18 октября 1983 г.
Разговор с Сизовым о «Рахманинове». За день до этого – странный звонок Сергея Михалкова. Смысл звонка в том, чтобы я канителил как можно дольше со сценарием. Видимо, тянуть надо около двух лет, чтобы его успели переизбрать на съезде писателей. С сыном-беглецом он провалится, с сыном, работающим над новым фильмом, да еще о Рахманинове,- спокойно пройдет.
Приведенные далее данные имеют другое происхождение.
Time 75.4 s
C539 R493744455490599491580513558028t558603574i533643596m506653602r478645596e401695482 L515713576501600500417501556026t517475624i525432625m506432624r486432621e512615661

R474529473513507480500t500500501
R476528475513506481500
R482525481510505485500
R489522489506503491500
Совершенно неожиданно Сизов сказал, что решили дать Андрону постановку без всяких предварительных условий, т. е. без обмена его вольного паспорта на общенародную «крепость». «При сложившейся ситуации…- бормотал Сизов.- Тарковский, Любимов… куда же еще!… Пусть поставит картину, там видно будет!…»
Мудрое решение. Слишком мудрое, чтобы осуществиться.
Реакция «папы Шульца», которому я позвонил вечером, была непонятна. Он стал разговаривать, как пьяный конюх, с матом – в адрес шалуна-сына, его парижской семьи и т. д. Это было совсем непохоже на первый – сдержанный и любезный – разговор. Алла догадалась потом, что всё это предназначалось для других ушей, ведь я звонил к нему на дом. Мат выражал его гражданский пафос и вместе – давал выход восторгу. «Пусть ставит настоящий фильм, мать его, а не всякое говно! Что он там навалял, в рот его так, какую-то видовуху сраную. Хватит дурить, работать пора. Не мальчик, в нос, в глаз, в зад, в ухо его!…» Это всё о блудном сыне. Библейское возвращение блудного сына решалось в другом ключе. Кстати, тут возвращения так и не состоялось (мудрое решение отменили), и Михалков не смог возложить руки на запаршивевшую голову странника-сына и омыть ее жидкой слезой из ослепших от горя глаз.